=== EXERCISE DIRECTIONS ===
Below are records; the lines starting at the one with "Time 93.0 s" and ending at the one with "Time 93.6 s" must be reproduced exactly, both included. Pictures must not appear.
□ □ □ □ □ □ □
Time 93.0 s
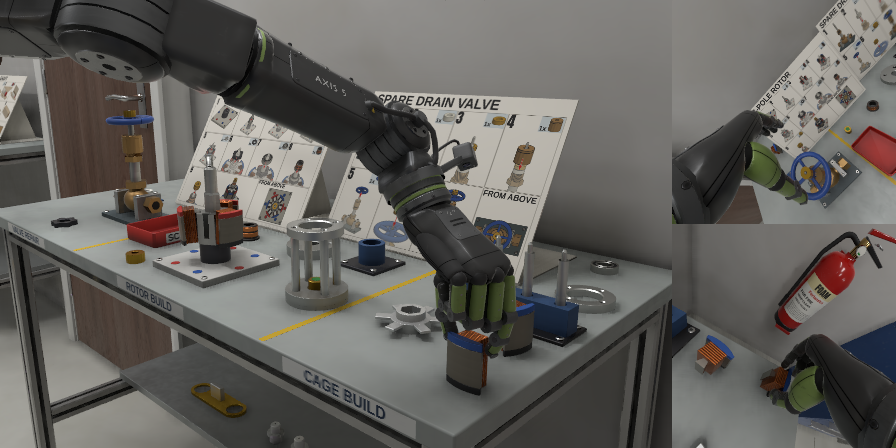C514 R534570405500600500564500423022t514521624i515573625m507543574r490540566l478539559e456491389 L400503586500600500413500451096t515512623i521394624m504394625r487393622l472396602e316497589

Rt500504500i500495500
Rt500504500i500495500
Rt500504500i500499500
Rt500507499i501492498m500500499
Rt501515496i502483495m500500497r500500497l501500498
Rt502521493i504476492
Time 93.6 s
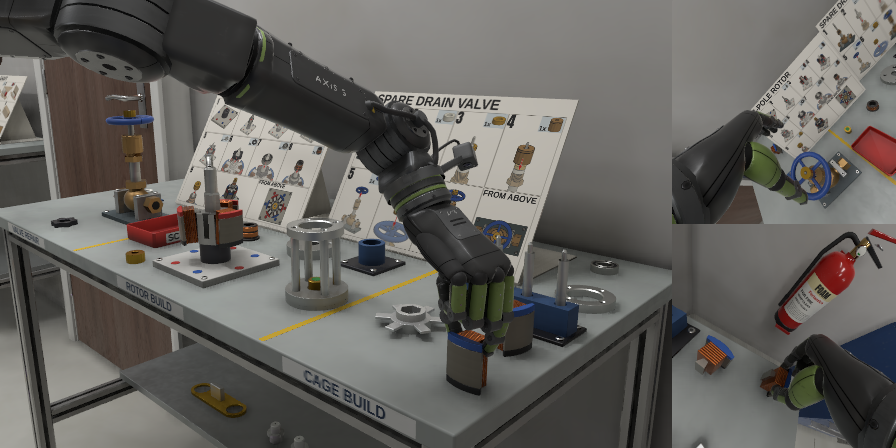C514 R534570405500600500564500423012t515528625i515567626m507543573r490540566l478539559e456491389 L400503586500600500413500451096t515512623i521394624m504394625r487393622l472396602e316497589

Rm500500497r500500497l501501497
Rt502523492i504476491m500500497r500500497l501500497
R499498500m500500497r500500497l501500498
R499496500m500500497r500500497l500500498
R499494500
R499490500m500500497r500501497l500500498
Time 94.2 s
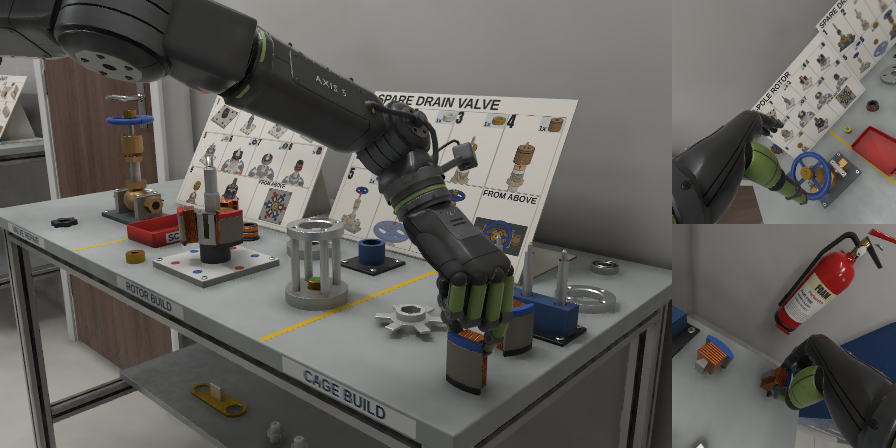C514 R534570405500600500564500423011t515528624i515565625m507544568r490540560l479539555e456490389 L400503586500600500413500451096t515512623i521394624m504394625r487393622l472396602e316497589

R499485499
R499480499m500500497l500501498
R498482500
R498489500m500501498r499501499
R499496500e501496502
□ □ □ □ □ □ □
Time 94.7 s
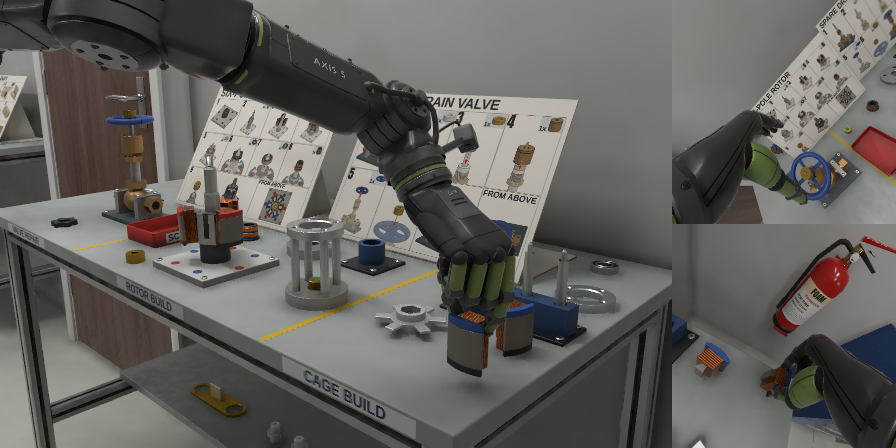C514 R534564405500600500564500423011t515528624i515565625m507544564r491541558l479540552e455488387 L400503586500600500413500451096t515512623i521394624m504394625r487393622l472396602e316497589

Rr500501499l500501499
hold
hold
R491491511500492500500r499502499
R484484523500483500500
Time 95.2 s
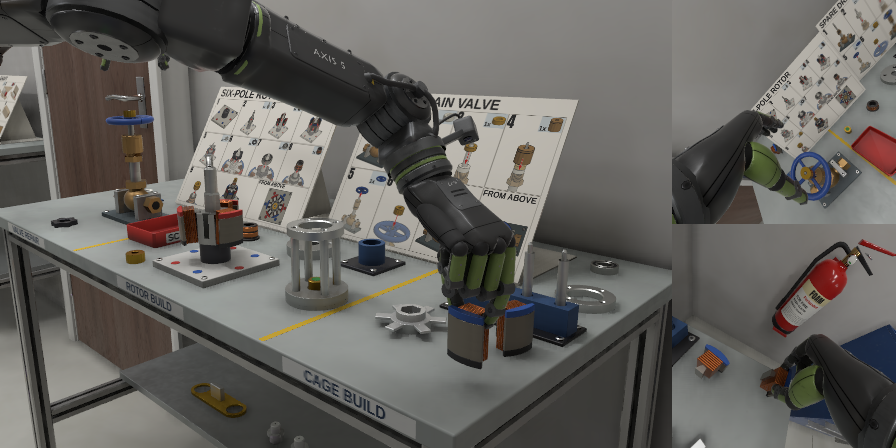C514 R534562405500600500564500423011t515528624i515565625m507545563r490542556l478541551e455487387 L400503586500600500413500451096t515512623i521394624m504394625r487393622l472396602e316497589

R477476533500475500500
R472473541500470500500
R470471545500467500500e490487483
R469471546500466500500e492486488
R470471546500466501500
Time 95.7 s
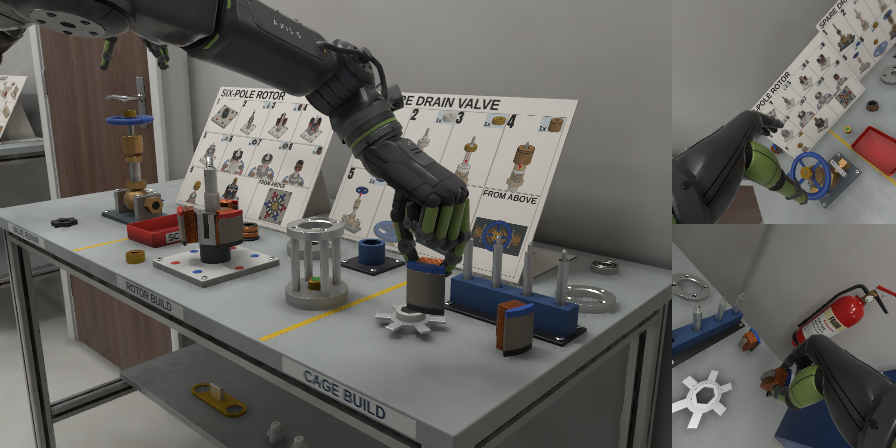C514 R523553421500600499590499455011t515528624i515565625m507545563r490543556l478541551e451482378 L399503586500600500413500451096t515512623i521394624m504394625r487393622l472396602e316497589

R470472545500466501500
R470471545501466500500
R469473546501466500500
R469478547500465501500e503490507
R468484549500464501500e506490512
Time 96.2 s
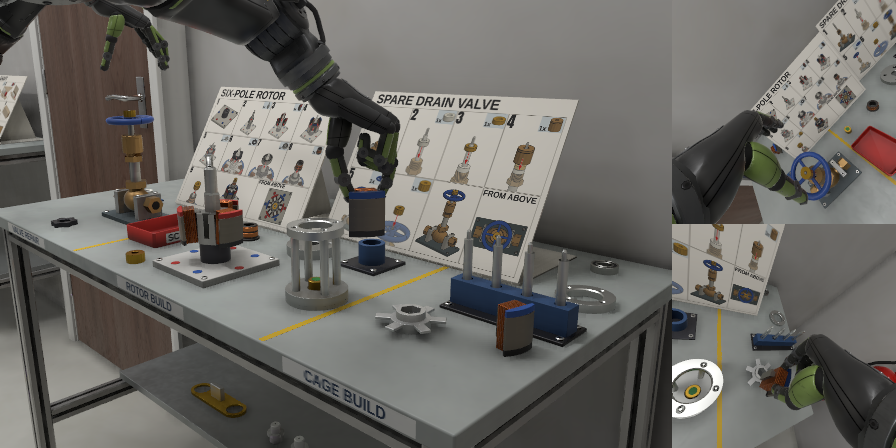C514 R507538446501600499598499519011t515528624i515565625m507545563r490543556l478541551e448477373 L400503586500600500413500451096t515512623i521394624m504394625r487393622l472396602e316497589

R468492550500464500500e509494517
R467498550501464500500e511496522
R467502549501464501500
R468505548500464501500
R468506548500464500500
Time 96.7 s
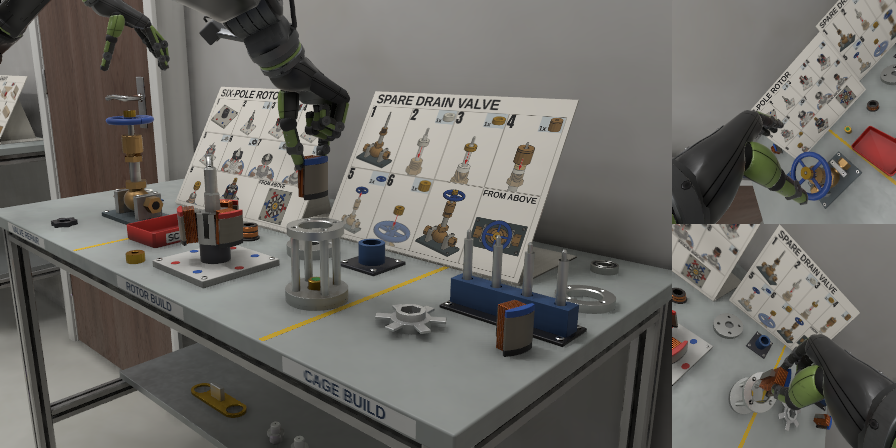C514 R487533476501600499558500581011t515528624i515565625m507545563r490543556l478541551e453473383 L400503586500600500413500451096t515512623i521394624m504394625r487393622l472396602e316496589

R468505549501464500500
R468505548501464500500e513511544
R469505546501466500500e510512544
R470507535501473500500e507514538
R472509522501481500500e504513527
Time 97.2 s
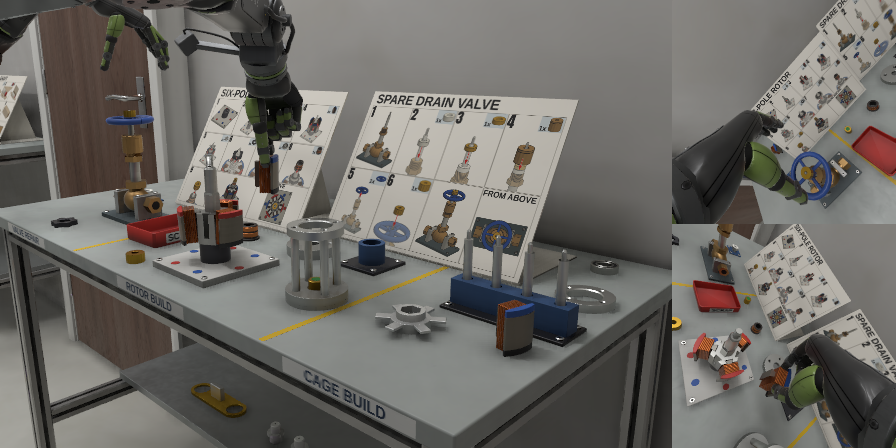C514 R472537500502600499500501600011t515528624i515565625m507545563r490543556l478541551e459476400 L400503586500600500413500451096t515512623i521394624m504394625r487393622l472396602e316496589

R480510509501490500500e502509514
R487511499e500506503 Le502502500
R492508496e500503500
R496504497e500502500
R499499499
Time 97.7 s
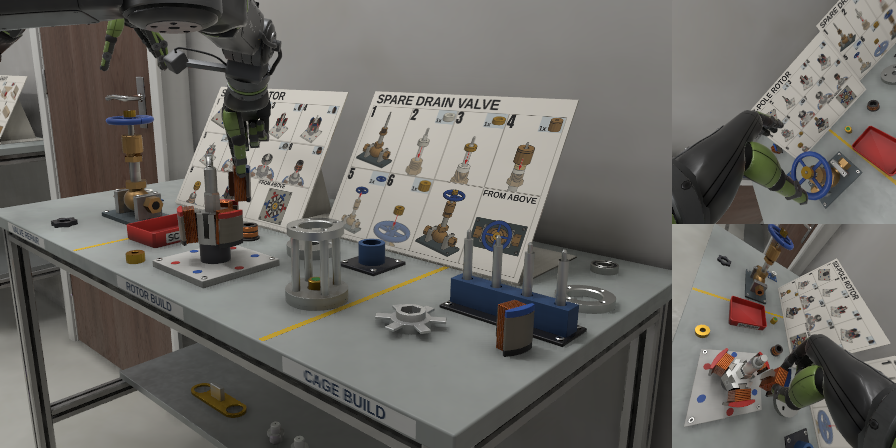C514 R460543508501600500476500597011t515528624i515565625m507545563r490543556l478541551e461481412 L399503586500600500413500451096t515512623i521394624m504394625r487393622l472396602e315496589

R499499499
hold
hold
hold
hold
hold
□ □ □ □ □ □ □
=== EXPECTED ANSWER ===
Time 93.0 s
C514 R534570405500600500564500423022t514521624i515573625m507543574r490540566l478539559e456491389 L400503586500600500413500451096t515512623i521394624m504394625r487393622l472396602e316497589

Rt500504500i500495500
Rt500504500i500495500
Rt500504500i500499500
Rt500507499i501492498m500500499
Rt501515496i502483495m500500497r500500497l501500498
Rt502521493i504476492
Time 93.6 s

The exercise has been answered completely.